As G Chokkalingam, founder and MD at Mumbai-based Equinomics Research, explains that market leaders such as HUL will have to find innovative ways to grow. He also says that HUL will have to scale up its inorganic ambitions and look at acquisitions even more aggressively if it wishes to stay ahead of the curve. In the last few years, HUL has acquired Ayurveda haircare brand Indulekha, the consumer healthcare portfolio of GSK including brands Horlicks, Boost and Maltova and a few D2C brands.

“Every decade brings with it a new set of priorities for CEOs and companies do transform themselves every ten years or so to deal with new market realities. But Covid-19 has upended the learning curve for chief executives today. 10 years’ worth of learnings has been crunched into three years and CEOs have to be ready from the word go in the post-pandemic world,” he says.

It hasn’t helped that the rural recovery, which market insights agency Nielsen said would help bring back volume growth into the domestic FMCG market in FY24, is playing out slowly with a likely El Nino effect expected to impact the monsoon season this year.

Parts of central, eastern and western India have not received rainfall so far in June with concerns mounting that it could impact sowing during the ongoing kharif season.
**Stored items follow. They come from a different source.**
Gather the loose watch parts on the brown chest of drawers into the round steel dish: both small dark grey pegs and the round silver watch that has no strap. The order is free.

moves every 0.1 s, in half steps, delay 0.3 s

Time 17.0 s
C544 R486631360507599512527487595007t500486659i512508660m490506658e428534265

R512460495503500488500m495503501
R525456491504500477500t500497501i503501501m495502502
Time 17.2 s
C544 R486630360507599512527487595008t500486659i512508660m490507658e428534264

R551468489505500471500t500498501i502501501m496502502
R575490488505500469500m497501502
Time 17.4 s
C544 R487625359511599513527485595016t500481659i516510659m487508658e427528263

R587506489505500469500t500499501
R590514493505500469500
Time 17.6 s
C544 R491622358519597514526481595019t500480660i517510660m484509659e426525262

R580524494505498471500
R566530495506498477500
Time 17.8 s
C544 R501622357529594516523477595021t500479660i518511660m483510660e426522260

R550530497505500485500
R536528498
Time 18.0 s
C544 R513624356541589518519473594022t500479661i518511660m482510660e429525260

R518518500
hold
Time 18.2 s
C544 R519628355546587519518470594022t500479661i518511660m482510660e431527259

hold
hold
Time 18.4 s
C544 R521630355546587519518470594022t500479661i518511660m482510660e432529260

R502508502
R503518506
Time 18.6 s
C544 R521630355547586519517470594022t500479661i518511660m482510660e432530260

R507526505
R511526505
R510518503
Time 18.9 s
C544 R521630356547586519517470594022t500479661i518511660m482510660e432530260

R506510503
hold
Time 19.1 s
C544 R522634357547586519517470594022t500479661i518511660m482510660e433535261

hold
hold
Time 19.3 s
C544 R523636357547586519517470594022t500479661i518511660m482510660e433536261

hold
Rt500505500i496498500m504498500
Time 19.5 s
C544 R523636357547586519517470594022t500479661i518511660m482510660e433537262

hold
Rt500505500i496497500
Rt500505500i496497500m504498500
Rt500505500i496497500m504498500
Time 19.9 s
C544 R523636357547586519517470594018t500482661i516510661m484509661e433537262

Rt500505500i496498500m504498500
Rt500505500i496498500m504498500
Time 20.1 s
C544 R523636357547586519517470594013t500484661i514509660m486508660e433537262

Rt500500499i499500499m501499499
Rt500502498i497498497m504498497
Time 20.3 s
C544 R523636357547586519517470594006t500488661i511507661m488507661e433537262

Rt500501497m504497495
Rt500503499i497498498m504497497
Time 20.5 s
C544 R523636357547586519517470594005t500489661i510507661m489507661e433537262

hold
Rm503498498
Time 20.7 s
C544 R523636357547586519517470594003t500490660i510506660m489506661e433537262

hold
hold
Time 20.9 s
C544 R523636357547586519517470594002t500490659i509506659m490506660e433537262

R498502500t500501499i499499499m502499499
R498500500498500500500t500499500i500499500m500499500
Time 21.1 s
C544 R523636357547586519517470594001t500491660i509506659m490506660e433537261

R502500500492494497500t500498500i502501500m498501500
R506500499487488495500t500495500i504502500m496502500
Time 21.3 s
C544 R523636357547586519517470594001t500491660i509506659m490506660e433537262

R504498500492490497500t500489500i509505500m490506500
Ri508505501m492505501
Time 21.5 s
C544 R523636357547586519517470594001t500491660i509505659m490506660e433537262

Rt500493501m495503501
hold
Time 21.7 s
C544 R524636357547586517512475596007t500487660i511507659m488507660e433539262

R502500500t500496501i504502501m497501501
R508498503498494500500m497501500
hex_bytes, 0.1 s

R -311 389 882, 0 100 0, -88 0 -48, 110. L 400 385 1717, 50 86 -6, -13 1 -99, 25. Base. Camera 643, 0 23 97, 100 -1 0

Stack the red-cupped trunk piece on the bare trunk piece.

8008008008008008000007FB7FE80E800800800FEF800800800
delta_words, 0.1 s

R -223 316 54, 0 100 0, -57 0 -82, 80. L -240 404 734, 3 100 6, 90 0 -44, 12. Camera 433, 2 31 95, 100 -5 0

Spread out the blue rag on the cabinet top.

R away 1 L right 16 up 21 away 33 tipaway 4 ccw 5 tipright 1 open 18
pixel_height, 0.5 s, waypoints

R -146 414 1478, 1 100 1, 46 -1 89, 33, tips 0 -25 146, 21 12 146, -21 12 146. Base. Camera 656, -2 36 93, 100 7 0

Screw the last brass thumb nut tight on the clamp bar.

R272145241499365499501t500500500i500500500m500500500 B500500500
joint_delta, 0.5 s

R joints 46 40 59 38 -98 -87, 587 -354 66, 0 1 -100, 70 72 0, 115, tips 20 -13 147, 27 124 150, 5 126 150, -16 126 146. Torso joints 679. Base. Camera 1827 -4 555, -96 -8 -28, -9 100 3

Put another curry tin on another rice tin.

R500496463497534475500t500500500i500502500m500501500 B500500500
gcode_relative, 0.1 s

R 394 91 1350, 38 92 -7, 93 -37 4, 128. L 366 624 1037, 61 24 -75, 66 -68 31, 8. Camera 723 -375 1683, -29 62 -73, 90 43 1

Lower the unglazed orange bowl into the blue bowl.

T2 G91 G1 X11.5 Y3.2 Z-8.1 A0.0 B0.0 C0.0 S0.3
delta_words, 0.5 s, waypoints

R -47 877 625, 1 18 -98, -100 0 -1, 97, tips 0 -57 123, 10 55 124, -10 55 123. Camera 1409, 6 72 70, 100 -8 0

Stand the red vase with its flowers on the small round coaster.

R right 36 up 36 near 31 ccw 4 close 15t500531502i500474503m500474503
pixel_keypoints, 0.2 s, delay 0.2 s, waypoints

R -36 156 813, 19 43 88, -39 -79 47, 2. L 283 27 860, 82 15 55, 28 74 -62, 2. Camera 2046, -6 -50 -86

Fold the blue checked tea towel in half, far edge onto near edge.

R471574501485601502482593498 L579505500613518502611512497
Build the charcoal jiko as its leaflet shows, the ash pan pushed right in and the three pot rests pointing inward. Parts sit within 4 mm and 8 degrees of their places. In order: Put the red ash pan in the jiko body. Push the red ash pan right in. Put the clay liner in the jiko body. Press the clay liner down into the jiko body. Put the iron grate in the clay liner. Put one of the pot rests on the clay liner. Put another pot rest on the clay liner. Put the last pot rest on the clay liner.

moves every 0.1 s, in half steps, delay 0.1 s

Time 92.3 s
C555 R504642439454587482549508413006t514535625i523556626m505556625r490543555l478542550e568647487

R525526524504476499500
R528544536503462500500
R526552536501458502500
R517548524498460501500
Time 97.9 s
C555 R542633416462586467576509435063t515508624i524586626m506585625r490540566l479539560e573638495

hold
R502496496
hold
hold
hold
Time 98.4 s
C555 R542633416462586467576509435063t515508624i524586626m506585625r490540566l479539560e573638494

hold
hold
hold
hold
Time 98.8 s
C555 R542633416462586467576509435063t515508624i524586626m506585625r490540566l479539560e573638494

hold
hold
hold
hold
That would mean a potential impact on farm output and therefore incomes, which is something that companies such as HUL can ill-afford. The FMCG major derives 40% of its total sales from rural areas, which is ahead of the industry average of 33% of total sales from rural areas, say experts.

Most consumer companies are counting on a post-harvest consumption uptick, which could show up in the third quarter of FY24, if all goes well on the monsoon front, say analysts.

“Inflation is easing up,” says Sachin Bobade, vice-president, research at brokerage Dolat Capital. “If the monsoon is good, the harvest will be good and so will FMCG sales,”he adds.

Jawa will be keeping his fingers crossed.